Honeywell called this work a game-changer, saying we “changed the landscape”, and NASA’s Official Assessment of our work begins: “The quality of the research produced under this contract was very innovative and really changes the way one thinks about systems of systems.” It goes on: “The goal of the research to apply category theory to model aerospace systems-of-systems is truly thinking outside the box. These sorts of efforts often flounder due the fact that the mathematicians just want to do pure math and are not that interested in delving into the application domain while the aerospace folks lack the background in pure math and wind up using the tried and true methods they always use.
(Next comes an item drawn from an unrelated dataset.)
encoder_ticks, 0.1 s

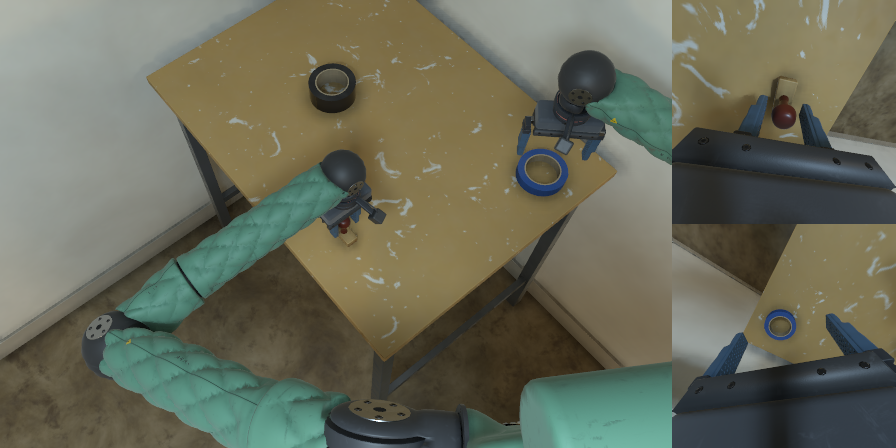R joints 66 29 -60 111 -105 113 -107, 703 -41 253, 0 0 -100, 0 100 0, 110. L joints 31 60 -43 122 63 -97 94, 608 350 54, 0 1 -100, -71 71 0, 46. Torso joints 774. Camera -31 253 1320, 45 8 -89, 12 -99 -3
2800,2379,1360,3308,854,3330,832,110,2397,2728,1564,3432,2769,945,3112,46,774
This project was a success primarily due to the fact that the contractor did a superb job in constructing the right team. David Spivak at MIT may be the leading mathematician in the world at applying category theory modeling to engineering applications such as aerospace and controls. I do not think the project would have succeeded with anyone else.”

Topos follows this model: We work with scientists and engineers who know a given domain, using category theory to find solid mathematical connections between systems that need to work together, even if these systems are of very different natures.